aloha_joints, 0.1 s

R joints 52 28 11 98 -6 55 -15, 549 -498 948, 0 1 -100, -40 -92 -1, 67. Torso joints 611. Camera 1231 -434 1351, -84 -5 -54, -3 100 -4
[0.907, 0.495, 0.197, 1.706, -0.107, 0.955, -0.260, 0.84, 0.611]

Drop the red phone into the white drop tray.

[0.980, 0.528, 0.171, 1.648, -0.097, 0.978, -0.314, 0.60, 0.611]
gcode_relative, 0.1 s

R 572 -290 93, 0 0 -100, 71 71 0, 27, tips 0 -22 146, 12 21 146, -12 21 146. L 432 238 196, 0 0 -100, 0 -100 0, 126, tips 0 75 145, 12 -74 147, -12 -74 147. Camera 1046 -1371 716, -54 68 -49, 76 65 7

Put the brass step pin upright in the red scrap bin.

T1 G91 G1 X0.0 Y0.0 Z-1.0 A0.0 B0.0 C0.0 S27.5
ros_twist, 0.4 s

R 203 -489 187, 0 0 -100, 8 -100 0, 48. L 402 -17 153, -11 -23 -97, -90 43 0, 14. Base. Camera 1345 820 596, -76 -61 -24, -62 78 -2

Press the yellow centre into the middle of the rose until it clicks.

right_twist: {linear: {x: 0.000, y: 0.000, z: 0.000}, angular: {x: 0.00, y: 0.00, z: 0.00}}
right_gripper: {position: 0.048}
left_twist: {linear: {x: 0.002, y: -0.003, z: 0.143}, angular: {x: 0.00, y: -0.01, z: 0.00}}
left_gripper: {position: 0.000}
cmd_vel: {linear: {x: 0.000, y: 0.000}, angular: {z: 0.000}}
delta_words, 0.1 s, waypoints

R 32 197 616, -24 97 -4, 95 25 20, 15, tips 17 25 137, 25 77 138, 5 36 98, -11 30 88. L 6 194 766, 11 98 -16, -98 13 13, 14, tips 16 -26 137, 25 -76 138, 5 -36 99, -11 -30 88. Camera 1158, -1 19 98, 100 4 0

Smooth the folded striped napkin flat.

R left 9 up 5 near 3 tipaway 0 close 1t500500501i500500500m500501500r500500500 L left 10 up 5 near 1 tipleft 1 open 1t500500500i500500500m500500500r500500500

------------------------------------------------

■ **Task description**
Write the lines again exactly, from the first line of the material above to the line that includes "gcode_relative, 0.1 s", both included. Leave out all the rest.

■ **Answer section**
aloha_joints, 0.1 s

R joints 52 28 11 98 -6 55 -15, 549 -498 948, 0 1 -100, -40 -92 -1, 67. Torso joints 611. Camera 1231 -434 1351, -84 -5 -54, -3 100 -4
[0.907, 0.495, 0.197, 1.706, -0.107, 0.955, -0.260, 0.84, 0.611]

Drop the red phone into the white drop tray.

[0.980, 0.528, 0.171, 1.648, -0.097, 0.978, -0.314, 0.60, 0.611]
gcode_relative, 0.1 s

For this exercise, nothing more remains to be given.